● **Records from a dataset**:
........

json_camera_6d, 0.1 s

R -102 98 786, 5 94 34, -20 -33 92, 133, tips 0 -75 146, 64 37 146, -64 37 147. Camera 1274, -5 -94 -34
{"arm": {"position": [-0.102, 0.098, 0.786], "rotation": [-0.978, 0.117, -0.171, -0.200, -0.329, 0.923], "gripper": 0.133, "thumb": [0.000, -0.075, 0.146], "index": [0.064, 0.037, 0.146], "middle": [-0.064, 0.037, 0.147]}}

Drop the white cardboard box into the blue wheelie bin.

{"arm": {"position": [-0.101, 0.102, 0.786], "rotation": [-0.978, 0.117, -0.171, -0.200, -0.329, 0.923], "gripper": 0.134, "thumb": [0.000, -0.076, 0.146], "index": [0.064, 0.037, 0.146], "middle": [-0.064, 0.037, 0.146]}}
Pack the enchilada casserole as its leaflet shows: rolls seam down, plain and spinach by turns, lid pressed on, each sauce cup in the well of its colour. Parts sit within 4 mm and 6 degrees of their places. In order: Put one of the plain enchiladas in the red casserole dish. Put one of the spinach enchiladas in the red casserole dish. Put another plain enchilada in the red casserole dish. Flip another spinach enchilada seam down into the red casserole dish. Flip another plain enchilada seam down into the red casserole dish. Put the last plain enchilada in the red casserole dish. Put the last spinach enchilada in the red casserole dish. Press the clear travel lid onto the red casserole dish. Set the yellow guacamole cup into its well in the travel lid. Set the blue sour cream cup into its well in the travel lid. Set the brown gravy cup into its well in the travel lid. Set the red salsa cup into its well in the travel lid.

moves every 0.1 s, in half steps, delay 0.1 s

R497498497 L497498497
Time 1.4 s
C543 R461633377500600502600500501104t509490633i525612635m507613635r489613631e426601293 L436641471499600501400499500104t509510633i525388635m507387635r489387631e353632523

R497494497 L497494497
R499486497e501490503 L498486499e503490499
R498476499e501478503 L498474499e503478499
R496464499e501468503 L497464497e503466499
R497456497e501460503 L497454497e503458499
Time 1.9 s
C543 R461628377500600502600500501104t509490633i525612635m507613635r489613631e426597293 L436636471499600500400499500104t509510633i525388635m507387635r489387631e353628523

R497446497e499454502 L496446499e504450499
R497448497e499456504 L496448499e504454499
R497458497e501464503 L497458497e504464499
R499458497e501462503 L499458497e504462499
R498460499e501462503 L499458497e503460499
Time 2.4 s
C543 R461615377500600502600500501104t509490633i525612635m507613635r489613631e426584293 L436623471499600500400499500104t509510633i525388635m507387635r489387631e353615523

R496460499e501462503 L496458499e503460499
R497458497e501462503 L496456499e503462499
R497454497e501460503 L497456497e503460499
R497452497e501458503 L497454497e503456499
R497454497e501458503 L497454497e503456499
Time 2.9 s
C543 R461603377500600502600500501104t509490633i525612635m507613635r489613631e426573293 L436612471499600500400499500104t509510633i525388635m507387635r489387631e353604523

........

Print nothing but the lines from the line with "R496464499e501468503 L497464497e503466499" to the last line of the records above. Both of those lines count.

R496464499e501468503 L497464497e503466499
R497456497e501460503 L497454497e503458499
Time 1.9 s
C543 R461628377500600502600500501104t509490633i525612635m507613635r489613631e426597293 L436636471499600500400499500104t509510633i525388635m507387635r489387631e353628523

R497446497e499454502 L496446499e504450499
R497448497e499456504 L496448499e504454499
R497458497e501464503 L497458497e504464499
R499458497e501462503 L499458497e504462499
R498460499e501462503 L499458497e503460499
Time 2.4 s
C543 R461615377500600502600500501104t509490633i525612635m507613635r489613631e426584293 L436623471499600500400499500104t509510633i525388635m507387635r489387631e353615523

R496460499e501462503 L496458499e503460499
R497458497e501462503 L496456499e503462499
R497454497e501460503 L497456497e503460499
R497452497e501458503 L497454497e503456499
R497454497e501458503 L497454497e503456499
Time 2.9 s
C543 R461603377500600502600500501104t509490633i525612635m507613635r489613631e426573293 L436612471499600500400499500104t509510633i525388635m507387635r489387631e353604523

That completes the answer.